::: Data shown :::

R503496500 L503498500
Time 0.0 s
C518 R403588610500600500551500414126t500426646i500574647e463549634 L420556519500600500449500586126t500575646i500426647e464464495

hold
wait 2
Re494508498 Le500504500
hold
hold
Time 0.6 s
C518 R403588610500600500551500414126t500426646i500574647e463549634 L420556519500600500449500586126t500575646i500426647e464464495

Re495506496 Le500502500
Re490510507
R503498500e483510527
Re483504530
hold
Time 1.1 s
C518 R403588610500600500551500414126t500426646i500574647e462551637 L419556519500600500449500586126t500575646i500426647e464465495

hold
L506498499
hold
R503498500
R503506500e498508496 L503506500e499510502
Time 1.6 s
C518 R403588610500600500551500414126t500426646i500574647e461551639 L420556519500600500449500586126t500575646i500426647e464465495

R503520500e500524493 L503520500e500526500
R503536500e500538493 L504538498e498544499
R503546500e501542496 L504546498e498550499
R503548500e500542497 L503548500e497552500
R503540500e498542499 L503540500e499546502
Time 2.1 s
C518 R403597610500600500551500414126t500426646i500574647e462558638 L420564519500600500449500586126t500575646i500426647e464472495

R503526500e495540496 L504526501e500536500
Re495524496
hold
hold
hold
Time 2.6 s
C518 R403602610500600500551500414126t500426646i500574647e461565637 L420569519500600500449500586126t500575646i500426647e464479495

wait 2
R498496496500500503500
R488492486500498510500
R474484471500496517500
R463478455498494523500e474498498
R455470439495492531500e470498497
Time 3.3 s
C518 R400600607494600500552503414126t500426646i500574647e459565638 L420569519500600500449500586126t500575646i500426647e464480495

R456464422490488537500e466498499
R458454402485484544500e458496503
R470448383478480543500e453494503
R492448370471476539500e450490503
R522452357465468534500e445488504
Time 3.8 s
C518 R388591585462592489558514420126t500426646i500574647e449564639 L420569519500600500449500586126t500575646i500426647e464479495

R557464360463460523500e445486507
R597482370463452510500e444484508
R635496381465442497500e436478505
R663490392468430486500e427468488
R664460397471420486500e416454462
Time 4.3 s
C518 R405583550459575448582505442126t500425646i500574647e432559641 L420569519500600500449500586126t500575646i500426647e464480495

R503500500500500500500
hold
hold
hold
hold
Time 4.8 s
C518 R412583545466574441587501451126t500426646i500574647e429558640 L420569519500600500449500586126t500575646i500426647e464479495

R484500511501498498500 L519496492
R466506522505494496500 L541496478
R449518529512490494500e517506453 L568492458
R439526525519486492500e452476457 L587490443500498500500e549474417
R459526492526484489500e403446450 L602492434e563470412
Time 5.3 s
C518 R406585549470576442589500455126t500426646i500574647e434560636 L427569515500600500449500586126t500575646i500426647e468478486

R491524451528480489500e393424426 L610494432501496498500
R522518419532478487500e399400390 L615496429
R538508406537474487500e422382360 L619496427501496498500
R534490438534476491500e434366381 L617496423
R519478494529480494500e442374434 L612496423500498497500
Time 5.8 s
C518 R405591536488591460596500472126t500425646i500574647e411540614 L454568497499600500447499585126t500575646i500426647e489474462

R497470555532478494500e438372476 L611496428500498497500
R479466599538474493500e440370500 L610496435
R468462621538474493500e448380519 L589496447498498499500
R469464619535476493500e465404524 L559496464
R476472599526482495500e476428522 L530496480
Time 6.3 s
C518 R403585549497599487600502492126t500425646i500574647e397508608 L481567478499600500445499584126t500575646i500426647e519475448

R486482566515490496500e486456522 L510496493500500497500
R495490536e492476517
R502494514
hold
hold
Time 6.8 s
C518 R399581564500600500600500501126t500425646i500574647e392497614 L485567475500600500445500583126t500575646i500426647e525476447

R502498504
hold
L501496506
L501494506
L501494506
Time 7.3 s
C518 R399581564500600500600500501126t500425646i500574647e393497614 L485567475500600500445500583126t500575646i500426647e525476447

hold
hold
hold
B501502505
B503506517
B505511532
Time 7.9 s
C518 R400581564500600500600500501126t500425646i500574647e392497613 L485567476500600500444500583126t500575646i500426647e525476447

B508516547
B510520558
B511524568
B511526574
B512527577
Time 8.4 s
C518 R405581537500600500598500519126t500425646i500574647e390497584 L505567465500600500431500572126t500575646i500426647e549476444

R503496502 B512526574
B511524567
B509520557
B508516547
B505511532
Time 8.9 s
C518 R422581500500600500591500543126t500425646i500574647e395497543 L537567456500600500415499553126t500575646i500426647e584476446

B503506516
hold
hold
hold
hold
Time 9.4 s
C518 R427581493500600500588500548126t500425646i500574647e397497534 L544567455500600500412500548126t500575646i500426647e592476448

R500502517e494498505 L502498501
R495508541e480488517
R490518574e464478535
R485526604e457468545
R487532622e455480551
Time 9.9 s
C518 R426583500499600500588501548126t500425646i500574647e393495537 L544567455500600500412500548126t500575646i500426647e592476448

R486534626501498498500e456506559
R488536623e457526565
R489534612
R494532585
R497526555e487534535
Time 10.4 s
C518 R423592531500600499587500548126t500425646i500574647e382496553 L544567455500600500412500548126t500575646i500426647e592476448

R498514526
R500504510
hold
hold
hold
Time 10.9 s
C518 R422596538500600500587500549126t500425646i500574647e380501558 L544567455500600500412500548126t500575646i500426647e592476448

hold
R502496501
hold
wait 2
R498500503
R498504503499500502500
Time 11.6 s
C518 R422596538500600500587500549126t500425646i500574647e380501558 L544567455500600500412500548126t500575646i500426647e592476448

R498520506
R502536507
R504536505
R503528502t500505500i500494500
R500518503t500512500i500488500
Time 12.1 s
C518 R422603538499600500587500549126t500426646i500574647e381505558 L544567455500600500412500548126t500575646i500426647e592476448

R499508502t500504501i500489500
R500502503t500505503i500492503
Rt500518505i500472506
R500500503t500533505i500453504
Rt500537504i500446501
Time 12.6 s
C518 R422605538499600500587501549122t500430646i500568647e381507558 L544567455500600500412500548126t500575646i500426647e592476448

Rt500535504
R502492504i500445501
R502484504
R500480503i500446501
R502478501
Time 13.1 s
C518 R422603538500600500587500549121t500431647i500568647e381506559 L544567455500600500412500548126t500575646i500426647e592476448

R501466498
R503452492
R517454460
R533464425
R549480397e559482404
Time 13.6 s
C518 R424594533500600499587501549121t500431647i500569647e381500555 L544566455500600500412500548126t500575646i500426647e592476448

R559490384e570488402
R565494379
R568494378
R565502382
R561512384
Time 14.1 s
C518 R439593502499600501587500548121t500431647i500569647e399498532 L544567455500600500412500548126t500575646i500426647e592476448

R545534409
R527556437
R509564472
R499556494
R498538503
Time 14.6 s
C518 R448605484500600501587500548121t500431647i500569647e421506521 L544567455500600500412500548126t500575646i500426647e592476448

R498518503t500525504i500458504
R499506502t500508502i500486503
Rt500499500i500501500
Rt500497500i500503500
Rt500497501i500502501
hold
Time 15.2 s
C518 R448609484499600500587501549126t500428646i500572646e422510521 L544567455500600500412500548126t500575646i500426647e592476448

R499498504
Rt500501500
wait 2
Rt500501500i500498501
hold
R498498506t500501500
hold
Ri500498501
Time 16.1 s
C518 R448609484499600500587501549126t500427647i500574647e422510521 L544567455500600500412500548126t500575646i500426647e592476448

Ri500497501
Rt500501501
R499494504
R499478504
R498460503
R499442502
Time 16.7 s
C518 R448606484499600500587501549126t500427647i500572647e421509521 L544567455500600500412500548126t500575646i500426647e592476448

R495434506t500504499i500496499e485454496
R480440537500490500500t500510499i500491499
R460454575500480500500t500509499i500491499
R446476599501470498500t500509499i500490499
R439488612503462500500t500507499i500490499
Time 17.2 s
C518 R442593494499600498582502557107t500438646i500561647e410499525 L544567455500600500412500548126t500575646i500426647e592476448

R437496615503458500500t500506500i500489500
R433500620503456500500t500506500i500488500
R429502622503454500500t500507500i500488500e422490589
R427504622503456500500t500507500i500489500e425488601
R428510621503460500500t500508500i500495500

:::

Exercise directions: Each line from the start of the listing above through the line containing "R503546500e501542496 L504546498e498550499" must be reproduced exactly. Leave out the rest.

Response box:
R503496500 L503498500
Time 0.0 s
C518 R403588610500600500551500414126t500426646i500574647e463549634 L420556519500600500449500586126t500575646i500426647e464464495

hold
wait 2
Re494508498 Le500504500
hold
hold
Time 0.6 s
C518 R403588610500600500551500414126t500426646i500574647e463549634 L420556519500600500449500586126t500575646i500426647e464464495

Re495506496 Le500502500
Re490510507
R503498500e483510527
Re483504530
hold
Time 1.1 s
C518 R403588610500600500551500414126t500426646i500574647e462551637 L419556519500600500449500586126t500575646i500426647e464465495

hold
L506498499
hold
R503498500
R503506500e498508496 L503506500e499510502
Time 1.6 s
C518 R403588610500600500551500414126t500426646i500574647e461551639 L420556519500600500449500586126t500575646i500426647e464465495

R503520500e500524493 L503520500e500526500
R503536500e500538493 L504538498e498544499
R503546500e501542496 L504546498e498550499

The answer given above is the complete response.